Além do mais, vários outros procedimentos são atingidos pela circunstância em voga, cujo fator cronológico nos traz fortes dúvidas quanto à realização tempestiva das eleições de 2020.

Em abril ocorre o encerramento dos prazos de transferência partidária dos pré-candidatos (janela partidária) e, de igual modo, os prazos de filiação e de comprovação de domicílio eleitoral, atos que obviamente ensejam conversas e reuniões entre os vários atores do pleito.

No mês de maio, o que muitos desconhecem, a Justiça Eleitoral deve ultimar o recadastramento total de cada zona, o que requer o trabalho de vários servidores, além de ter no dia 6 o fim do prazo para que os eleitores solicitem seu alistamento, transferência ou revisão.

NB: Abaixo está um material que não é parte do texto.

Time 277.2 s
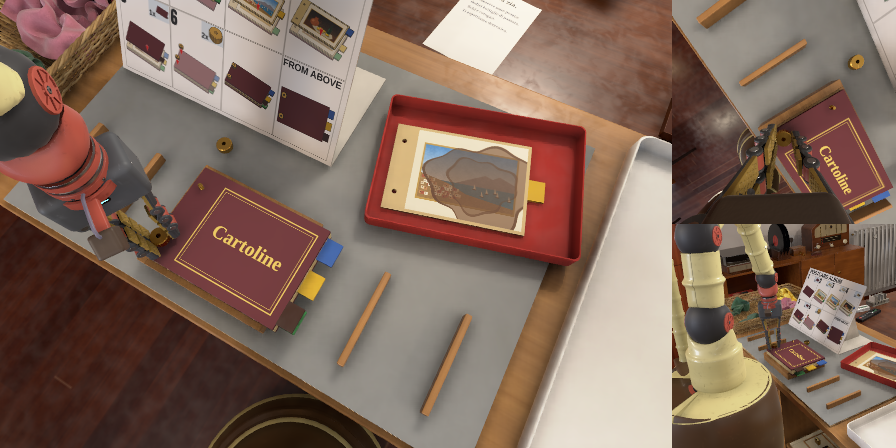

Já em junho, uma série de providências internas devem ser tomadas pela Justiça Eleitoral e também pelos partidos políticos no que tange à organização administrativa e financeira para participação no pleito, o que também requer grande movimentação de pessoas e agentes públicos.

Em julho, entre os muitos atos a serem realizados, reside o de maior importância e o que traz maior preocupação pelo contexto da pandemia: as convenções partidárias, que são realizadas entre 20/07 a 05/08 e pressupõem, justamente, a aglomeração de pessoas, sem contar o posterior registro de candidaturas.

Este ato formal exige grande movimentação dos Partidos, candidatos, servidores públicos e terceiros não só pelo seu complexo processamento face ao julgamento de milhares de impugnações como também pela necessidade de obtenção de documentos em órgãos públicos que nem sempre podem ser obtidos remotamente.

Tudo isto até a primeira quinzena de agosto.

É simples concluir, pois, que isolamento social não combina com disputa eleitoral. Não existe eleição sem povo na rua, até porque não existe política sem conversa de pé de ouvido, conchavos, traições, paixões e fofocas.

Tal fato é tão marcante que nem mesmo a era digital, e com ela as redes sociais, conseguiram desumanizar e suprir a necessidade de convívio interpessoal no que tange à realização da chamada “festa da democracia”.

Até porque, no Brasil, festa que se preze, requer pessoas, abraços, beijos, cumprimentos e, em se tratando de política, requer, especialmente no atual momento, união, responsabilidade, e acima de tudo, esperança.

Portanto, afirmamos que a realização ou não das eleições neste ano de 2020 ficará condicionada à evolução da atual pandemia, principalmente em que estágio estará a curva de contaminação no início do mês de junho.

Para não alongar ainda mais este texto, finalizamos com o compromisso de oportunamente aqui esclarecer tecnicamente as possíveis consequências da não realização das eleições municipais na regularmente aprazada.

 

 

 

*Dr. Carlos Magno é advogado especializado em Direito Eleitoral.